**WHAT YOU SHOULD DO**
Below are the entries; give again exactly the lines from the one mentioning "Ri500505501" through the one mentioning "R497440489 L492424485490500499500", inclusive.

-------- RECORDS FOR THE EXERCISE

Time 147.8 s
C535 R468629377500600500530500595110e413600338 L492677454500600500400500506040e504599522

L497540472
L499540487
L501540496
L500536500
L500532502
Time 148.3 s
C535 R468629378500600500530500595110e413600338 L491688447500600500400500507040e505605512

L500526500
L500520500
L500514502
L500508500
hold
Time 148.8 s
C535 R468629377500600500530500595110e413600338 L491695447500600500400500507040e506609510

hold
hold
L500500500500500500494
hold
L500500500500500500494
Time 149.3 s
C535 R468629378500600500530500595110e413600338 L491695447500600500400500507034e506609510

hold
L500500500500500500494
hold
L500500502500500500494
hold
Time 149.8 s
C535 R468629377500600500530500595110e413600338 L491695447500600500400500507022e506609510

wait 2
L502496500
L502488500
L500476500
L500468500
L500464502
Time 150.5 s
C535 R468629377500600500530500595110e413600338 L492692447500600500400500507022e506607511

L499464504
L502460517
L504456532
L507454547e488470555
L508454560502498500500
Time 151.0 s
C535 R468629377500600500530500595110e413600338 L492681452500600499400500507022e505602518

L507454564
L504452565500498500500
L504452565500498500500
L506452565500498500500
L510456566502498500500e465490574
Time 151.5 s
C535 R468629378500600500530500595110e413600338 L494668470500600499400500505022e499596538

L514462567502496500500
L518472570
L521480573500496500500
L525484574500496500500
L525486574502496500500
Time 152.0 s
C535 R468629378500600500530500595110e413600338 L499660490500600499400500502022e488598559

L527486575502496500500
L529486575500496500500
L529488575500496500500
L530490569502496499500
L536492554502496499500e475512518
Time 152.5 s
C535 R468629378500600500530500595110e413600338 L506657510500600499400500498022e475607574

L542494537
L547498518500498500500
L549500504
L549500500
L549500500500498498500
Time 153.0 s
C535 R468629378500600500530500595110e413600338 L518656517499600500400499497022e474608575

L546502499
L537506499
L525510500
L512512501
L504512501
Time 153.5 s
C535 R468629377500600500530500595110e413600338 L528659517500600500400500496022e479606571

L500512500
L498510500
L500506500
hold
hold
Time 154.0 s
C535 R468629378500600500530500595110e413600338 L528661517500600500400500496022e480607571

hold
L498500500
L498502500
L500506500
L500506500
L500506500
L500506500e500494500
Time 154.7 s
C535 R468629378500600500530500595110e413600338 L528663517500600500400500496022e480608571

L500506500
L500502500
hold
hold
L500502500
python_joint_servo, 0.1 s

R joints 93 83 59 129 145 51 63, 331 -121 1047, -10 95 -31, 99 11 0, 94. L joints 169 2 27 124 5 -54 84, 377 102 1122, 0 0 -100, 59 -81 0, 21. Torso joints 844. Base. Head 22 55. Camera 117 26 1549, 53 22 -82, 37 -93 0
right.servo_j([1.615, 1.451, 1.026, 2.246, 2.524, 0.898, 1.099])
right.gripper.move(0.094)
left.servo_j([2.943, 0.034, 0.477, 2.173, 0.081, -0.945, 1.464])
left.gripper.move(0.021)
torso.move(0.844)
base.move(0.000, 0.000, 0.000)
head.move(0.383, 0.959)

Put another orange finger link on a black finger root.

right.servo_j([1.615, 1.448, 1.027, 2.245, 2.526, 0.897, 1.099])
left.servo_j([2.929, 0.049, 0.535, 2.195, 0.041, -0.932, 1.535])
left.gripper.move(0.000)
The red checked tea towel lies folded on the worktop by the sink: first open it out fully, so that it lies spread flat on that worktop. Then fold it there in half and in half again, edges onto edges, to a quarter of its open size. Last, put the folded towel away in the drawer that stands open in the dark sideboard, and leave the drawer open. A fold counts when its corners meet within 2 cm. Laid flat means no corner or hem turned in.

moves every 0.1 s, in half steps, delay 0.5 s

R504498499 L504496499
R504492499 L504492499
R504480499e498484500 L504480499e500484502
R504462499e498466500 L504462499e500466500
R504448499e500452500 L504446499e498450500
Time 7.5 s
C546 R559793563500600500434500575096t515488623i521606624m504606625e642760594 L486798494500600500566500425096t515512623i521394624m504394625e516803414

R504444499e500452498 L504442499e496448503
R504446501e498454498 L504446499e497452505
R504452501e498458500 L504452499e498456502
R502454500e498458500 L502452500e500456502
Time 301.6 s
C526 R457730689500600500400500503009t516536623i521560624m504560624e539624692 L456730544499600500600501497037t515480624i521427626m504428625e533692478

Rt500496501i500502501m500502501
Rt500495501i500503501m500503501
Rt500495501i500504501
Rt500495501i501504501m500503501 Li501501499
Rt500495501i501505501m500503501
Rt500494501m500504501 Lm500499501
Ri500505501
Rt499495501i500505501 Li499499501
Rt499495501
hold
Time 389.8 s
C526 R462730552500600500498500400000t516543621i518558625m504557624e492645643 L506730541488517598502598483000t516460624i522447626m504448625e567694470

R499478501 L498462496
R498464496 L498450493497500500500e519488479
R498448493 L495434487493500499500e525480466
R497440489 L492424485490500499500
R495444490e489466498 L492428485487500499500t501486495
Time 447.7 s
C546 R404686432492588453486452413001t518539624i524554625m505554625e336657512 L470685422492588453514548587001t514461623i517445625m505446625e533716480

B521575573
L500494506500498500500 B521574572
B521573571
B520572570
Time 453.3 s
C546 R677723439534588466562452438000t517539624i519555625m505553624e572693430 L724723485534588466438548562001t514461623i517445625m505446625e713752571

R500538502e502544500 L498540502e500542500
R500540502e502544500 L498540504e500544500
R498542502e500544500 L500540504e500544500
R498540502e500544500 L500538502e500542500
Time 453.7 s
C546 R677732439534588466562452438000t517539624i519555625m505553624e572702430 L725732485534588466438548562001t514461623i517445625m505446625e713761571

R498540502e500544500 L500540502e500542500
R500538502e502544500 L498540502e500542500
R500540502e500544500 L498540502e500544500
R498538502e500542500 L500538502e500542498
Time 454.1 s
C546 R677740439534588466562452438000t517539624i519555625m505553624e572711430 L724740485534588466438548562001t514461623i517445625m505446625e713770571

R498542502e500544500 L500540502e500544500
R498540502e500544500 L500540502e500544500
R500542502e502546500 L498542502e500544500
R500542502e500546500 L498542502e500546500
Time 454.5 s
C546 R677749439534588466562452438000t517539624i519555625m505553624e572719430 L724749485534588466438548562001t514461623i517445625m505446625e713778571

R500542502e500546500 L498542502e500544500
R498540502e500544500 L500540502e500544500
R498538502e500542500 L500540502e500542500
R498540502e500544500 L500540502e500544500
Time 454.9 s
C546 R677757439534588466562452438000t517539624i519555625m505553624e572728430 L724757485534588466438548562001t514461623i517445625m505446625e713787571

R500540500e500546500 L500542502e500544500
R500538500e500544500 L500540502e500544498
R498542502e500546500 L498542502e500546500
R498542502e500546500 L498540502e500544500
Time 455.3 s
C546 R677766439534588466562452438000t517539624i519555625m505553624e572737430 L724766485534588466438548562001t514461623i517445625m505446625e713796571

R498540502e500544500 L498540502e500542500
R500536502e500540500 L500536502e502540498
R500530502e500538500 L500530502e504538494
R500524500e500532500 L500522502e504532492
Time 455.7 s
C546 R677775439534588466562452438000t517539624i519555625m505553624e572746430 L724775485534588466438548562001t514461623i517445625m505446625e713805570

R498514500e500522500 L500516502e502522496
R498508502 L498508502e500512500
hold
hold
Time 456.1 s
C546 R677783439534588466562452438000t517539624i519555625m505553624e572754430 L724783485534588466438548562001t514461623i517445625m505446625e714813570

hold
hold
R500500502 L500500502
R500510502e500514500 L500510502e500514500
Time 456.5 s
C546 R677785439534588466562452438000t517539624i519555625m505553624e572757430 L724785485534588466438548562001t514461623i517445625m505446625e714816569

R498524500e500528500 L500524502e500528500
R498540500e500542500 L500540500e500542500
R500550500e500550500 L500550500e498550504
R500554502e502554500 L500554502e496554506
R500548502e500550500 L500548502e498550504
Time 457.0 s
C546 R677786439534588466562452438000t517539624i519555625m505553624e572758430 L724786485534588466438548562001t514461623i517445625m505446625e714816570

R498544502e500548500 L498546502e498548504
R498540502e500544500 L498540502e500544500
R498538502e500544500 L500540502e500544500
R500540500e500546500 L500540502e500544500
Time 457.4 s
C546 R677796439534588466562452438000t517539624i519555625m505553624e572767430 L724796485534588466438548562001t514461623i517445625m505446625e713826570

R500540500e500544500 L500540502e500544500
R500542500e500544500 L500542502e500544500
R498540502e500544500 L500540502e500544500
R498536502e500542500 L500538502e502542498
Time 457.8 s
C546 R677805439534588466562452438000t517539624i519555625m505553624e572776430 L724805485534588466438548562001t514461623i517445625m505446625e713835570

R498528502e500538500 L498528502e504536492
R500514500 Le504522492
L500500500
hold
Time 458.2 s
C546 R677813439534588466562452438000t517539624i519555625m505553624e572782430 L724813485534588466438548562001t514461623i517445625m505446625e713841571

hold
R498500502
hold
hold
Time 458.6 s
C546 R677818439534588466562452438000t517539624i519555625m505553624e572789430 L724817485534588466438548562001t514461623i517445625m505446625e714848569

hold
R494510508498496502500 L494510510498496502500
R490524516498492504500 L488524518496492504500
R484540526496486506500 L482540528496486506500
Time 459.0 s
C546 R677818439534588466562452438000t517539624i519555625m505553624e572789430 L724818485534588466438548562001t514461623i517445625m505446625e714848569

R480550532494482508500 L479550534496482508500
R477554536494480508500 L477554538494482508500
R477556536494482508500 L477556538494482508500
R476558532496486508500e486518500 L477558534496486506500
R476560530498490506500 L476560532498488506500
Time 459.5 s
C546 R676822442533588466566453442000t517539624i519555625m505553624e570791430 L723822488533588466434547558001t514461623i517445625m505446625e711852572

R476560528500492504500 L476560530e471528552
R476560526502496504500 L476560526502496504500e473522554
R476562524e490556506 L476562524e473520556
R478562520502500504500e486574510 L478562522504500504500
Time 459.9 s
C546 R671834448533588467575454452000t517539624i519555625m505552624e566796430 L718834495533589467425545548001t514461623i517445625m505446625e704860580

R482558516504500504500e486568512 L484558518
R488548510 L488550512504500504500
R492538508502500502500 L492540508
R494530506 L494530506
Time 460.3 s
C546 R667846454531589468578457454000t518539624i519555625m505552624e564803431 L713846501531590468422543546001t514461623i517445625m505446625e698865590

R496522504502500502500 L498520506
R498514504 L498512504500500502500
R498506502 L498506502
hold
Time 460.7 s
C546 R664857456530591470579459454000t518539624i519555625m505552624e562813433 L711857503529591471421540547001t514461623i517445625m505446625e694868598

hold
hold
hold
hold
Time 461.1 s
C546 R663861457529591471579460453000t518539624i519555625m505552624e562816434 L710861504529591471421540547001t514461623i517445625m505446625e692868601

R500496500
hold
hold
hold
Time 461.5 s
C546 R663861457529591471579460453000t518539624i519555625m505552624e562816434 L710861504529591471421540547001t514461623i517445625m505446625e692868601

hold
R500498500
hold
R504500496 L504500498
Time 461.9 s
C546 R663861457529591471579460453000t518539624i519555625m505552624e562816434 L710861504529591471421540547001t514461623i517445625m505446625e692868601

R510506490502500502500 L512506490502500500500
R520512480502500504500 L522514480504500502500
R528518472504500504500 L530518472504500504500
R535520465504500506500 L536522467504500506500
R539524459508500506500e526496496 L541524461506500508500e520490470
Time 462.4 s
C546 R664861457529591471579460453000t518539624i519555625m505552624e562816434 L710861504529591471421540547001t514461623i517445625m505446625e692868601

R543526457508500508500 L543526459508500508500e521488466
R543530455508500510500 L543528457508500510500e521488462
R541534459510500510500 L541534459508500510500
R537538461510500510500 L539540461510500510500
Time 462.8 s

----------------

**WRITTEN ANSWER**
Ri500505501
Rt499495501i500505501 Li499499501
Rt499495501
hold
Time 389.8 s
C526 R462730552500600500498500400000t516543621i518558625m504557624e492645643 L506730541488517598502598483000t516460624i522447626m504448625e567694470

R499478501 L498462496
R498464496 L498450493497500500500e519488479
R498448493 L495434487493500499500e525480466
R497440489 L492424485490500499500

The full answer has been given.